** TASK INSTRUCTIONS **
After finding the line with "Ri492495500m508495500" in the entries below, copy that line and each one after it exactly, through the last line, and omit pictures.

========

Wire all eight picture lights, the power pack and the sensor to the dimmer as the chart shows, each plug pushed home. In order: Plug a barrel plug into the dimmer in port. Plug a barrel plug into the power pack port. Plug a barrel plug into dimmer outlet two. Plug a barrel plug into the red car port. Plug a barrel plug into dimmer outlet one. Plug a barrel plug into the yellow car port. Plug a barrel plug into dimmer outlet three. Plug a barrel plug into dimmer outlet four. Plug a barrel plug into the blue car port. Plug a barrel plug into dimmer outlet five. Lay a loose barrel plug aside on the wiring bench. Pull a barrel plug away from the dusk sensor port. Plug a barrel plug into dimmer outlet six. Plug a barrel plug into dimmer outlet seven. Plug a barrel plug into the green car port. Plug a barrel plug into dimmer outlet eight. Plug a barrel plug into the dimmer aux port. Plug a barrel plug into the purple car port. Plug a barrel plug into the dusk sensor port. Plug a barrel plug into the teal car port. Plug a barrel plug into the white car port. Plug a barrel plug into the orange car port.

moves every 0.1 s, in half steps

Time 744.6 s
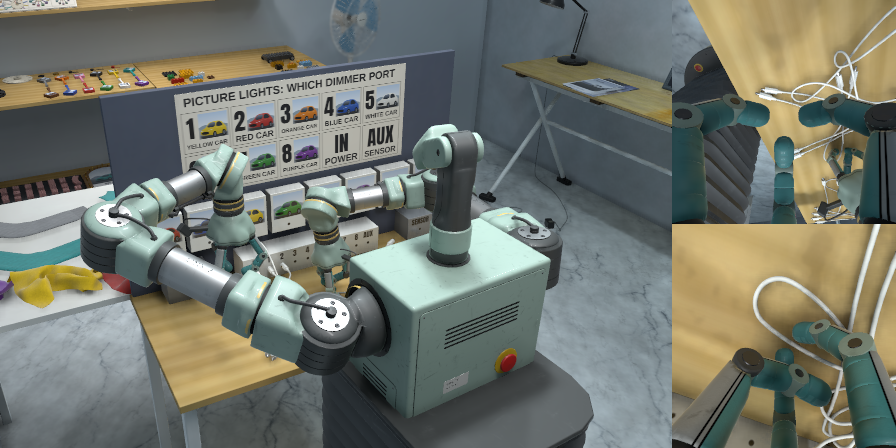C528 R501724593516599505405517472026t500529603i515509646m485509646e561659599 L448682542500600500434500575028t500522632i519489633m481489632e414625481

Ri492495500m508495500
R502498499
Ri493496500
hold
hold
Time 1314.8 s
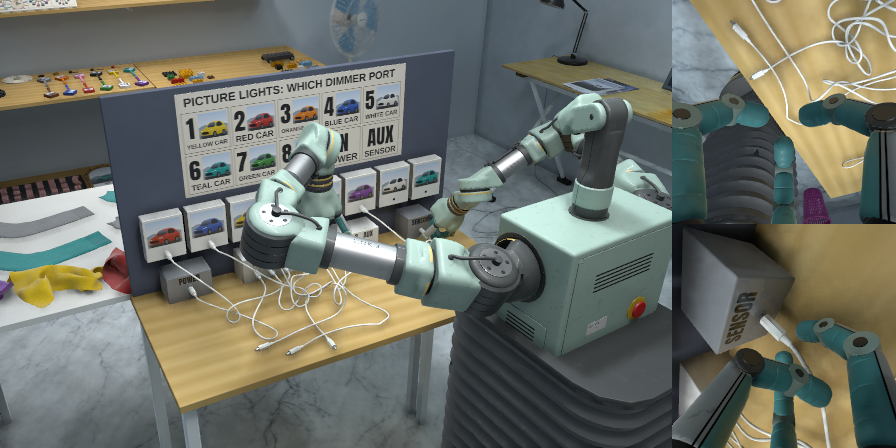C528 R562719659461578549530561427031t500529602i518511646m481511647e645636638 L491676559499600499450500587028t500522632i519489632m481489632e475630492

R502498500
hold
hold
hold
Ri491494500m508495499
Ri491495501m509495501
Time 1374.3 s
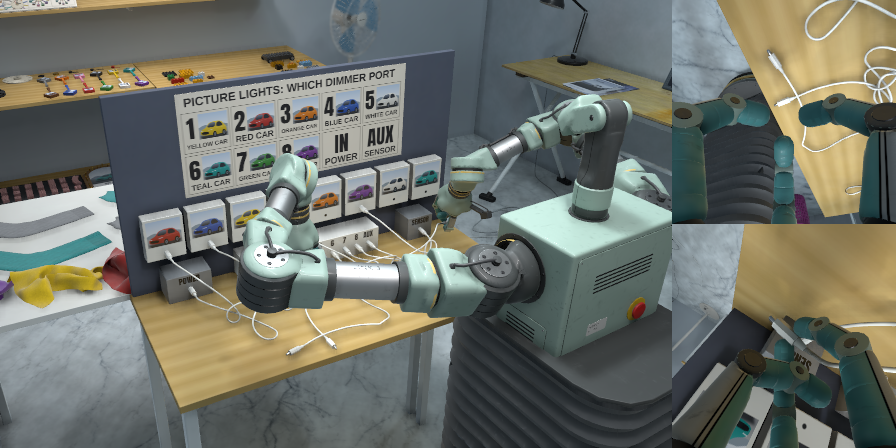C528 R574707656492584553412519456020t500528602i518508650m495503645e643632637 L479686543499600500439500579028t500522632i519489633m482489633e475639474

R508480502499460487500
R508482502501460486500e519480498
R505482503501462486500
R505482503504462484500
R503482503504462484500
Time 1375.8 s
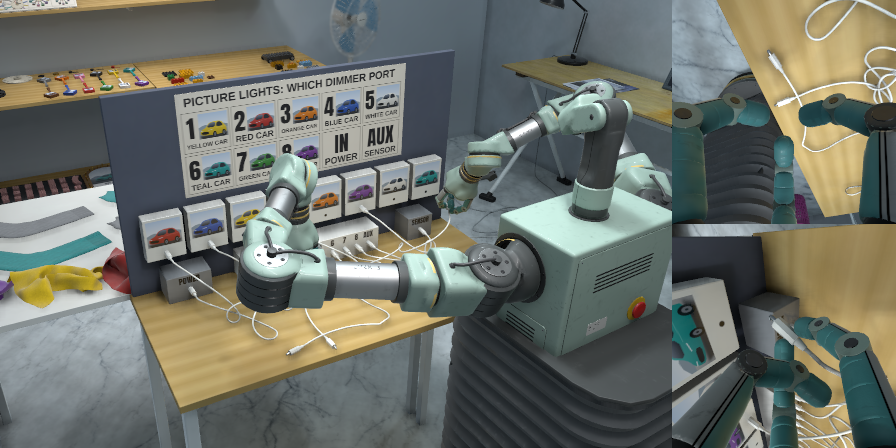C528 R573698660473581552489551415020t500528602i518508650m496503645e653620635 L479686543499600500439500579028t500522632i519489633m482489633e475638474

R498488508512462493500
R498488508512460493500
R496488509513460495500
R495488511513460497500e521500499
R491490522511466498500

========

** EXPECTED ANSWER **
Ri492495500m508495500
R502498499
Ri493496500
hold
hold
Time 1314.8 s
C528 R562719659461578549530561427031t500529602i518511646m481511647e645636638 L491676559499600499450500587028t500522632i519489632m481489632e475630492

R502498500
hold
hold
hold
Ri491494500m508495499
Ri491495501m509495501
Time 1374.3 s
C528 R574707656492584553412519456020t500528602i518508650m495503645e643632637 L479686543499600500439500579028t500522632i519489633m482489633e475639474

R508480502499460487500
R508482502501460486500e519480498
R505482503501462486500
R505482503504462484500
R503482503504462484500
Time 1375.8 s
C528 R573698660473581552489551415020t500528602i518508650m496503645e653620635 L479686543499600500439500579028t500522632i519489633m482489633e475638474

R498488508512462493500
R498488508512460493500
R496488509513460495500
R495488511513460497500e521500499
R491490522511466498500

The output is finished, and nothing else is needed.